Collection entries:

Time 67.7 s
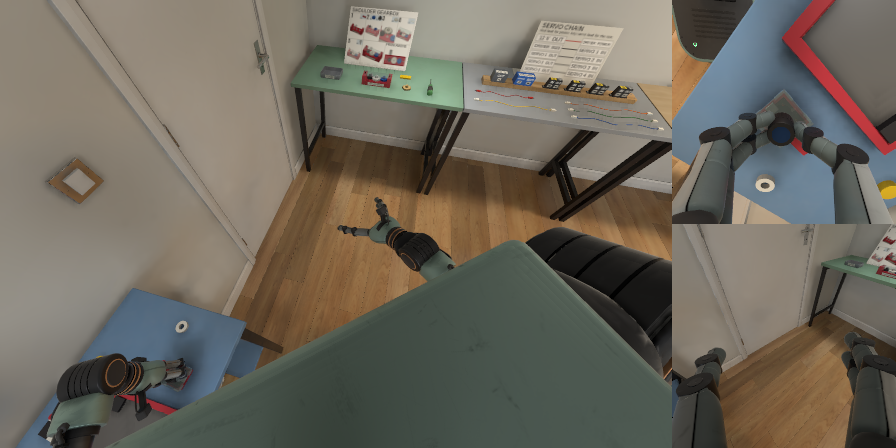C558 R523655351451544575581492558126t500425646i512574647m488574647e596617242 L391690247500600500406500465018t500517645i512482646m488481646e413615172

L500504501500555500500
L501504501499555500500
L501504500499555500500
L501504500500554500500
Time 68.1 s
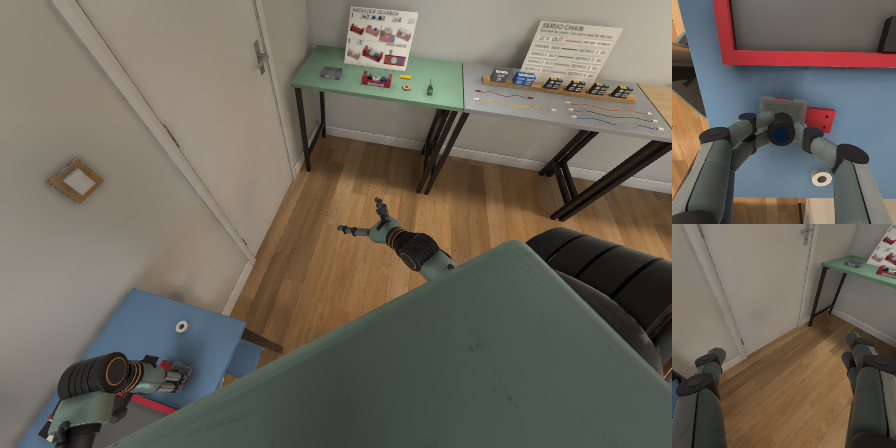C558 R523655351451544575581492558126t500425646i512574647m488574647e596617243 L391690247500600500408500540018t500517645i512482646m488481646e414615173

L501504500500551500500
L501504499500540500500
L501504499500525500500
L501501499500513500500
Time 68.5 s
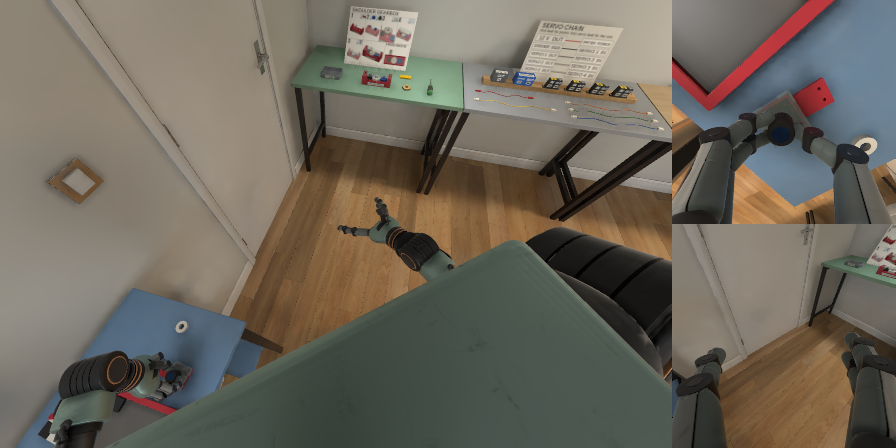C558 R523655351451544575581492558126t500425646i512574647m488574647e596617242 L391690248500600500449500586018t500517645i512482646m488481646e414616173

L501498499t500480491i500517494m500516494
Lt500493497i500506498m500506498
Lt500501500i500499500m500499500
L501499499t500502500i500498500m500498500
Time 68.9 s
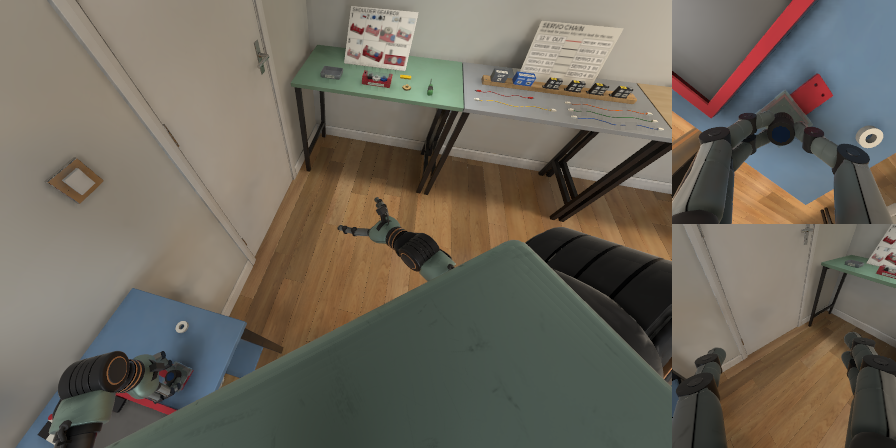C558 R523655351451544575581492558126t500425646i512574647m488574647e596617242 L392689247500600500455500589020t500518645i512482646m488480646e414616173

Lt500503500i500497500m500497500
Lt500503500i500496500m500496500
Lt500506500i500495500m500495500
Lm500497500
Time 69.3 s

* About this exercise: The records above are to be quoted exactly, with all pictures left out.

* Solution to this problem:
Time 67.7 s
C558 R523655351451544575581492558126t500425646i512574647m488574647e596617242 L391690247500600500406500465018t500517645i512482646m488481646e413615172

L500504501500555500500
L501504501499555500500
L501504500499555500500
L501504500500554500500
Time 68.1 s
C558 R523655351451544575581492558126t500425646i512574647m488574647e596617243 L391690247500600500408500540018t500517645i512482646m488481646e414615173

L501504500500551500500
L501504499500540500500
L501504499500525500500
L501501499500513500500
Time 68.5 s
C558 R523655351451544575581492558126t500425646i512574647m488574647e596617242 L391690248500600500449500586018t500517645i512482646m488481646e414616173

L501498499t500480491i500517494m500516494
Lt500493497i500506498m500506498
Lt500501500i500499500m500499500
L501499499t500502500i500498500m500498500
Time 68.9 s
C558 R523655351451544575581492558126t500425646i512574647m488574647e596617242 L392689247500600500455500589020t500518645i512482646m488480646e414616173

Lt500503500i500497500m500497500
Lt500503500i500496500m500496500
Lt500506500i500495500m500495500
Lm500497500
Time 69.3 s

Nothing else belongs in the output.